Formulating Optimization Problems
A solver can only answer the question you actually ask it. The hardest — and most valuable — step in optimization is rarely the arithmetic; it is turning a messy real decision into three precise mathematical objects: the variables you may set, the single quantity you want best, and the rules you must respect. This chapter is a workshop in that craft — the three-step recipe, the standard form every solver expects, the modeling tricks that tame awkward requirements, and the classic templates you will meet again and again.

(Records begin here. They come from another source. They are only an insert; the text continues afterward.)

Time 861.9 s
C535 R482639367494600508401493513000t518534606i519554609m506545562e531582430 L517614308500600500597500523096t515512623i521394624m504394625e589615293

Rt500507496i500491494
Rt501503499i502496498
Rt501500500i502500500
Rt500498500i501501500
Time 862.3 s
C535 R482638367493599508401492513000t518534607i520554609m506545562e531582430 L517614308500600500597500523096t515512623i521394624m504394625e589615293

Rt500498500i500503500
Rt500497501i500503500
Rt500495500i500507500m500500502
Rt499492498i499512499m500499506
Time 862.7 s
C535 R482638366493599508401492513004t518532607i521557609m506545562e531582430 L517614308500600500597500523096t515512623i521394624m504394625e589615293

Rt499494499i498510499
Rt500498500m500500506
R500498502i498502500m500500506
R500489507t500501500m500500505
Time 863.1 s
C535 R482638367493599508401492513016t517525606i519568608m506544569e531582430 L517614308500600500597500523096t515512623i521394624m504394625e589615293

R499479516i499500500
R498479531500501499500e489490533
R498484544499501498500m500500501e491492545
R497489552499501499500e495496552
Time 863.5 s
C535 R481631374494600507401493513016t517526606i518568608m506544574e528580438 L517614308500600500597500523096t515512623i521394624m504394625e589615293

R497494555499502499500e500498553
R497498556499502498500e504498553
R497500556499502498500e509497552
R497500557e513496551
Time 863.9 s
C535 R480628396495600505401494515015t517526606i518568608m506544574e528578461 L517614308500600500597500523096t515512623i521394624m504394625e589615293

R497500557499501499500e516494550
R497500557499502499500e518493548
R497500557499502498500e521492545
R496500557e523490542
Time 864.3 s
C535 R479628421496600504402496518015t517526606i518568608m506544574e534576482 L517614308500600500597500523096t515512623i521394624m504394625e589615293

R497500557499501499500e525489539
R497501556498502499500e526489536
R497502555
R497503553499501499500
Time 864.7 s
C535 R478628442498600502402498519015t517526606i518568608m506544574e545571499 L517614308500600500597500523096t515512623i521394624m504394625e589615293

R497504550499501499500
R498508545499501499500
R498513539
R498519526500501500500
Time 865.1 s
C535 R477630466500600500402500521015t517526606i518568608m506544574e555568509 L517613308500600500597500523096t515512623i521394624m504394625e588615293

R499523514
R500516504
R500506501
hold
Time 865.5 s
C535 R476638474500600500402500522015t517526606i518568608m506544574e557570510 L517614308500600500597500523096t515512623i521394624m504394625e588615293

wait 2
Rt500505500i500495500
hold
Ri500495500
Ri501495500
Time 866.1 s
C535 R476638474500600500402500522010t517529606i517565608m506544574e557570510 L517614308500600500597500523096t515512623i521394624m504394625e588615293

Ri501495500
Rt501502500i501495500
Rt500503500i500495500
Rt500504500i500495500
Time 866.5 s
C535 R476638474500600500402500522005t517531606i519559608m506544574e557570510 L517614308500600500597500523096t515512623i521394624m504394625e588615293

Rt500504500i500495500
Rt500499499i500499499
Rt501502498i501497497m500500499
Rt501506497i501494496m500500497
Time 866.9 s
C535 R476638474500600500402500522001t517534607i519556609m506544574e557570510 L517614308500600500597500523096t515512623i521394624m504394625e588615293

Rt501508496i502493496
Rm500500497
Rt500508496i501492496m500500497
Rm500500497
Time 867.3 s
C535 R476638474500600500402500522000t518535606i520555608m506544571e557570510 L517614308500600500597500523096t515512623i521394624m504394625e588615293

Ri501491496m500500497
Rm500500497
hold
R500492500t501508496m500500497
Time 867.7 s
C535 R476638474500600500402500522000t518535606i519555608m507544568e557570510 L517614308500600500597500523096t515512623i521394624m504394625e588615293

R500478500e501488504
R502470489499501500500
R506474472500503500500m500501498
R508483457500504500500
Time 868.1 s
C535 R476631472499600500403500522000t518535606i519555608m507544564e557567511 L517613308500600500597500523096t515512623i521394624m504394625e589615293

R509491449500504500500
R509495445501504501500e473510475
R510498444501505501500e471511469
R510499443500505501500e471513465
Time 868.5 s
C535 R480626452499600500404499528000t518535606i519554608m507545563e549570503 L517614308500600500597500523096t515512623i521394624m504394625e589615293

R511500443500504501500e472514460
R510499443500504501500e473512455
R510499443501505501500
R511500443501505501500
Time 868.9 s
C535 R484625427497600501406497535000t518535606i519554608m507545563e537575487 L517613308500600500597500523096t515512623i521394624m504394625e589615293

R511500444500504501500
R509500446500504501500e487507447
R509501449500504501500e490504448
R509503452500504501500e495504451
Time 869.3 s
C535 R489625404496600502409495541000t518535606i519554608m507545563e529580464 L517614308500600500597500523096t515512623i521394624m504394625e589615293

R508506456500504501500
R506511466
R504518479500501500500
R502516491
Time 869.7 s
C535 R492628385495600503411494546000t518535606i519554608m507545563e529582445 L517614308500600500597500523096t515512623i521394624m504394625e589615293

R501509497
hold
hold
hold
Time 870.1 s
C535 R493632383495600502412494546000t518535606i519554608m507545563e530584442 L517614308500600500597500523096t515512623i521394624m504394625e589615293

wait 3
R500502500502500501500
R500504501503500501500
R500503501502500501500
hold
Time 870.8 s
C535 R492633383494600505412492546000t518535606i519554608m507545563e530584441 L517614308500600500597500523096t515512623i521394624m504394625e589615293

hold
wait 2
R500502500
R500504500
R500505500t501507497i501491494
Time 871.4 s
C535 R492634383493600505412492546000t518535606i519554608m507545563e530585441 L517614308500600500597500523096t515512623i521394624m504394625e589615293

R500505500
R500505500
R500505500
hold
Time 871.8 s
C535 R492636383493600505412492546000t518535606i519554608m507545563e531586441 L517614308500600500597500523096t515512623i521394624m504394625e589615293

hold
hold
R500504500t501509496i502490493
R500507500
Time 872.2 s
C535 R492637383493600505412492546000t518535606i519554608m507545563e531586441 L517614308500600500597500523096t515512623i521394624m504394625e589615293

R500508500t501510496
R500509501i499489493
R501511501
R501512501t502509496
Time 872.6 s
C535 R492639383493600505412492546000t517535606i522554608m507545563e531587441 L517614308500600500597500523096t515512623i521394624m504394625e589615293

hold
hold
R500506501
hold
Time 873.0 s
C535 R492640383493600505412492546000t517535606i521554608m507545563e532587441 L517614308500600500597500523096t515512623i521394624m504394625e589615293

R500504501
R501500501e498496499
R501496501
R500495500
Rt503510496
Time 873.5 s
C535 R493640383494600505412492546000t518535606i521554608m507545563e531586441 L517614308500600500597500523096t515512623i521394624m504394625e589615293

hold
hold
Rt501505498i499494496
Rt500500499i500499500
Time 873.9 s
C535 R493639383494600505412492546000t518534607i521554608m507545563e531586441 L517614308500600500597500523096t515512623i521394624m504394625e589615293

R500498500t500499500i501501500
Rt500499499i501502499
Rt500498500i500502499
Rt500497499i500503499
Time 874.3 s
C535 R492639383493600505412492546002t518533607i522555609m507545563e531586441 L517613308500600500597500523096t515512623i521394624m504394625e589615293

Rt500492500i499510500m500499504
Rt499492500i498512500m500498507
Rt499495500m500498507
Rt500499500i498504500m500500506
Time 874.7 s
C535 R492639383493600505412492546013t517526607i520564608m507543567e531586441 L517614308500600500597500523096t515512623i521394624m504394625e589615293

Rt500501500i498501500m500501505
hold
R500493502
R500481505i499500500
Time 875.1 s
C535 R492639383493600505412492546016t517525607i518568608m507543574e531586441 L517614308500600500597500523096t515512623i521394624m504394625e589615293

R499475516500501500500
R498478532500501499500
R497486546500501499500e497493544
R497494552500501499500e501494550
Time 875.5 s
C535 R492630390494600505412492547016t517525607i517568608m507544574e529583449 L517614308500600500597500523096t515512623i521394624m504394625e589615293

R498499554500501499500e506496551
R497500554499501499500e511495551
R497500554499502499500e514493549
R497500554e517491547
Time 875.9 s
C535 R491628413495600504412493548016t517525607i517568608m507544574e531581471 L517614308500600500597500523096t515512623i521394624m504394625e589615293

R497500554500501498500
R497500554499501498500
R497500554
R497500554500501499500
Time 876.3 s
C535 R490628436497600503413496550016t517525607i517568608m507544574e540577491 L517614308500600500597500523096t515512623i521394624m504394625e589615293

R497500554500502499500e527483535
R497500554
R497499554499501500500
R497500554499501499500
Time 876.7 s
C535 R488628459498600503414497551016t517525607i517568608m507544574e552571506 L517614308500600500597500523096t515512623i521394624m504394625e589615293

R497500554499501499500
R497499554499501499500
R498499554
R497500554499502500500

- The three-step recipe for formulation: define the variables, write the objective, express the constraints.
- How to choose good decision variables — continuous, integer, or binary — and index them cleanly.
- The four working kinds of constraint: resource (\(\le\)), requirement (\(\ge\)), balance (\(=\)), and simple bounds.
- How to reach LP standard and canonical form using slack, surplus, and free-variable splitting.
- Modeling tricks that linearise awkward requirements: maximization, absolute values, minimax, and fixed-charge (binary) logic.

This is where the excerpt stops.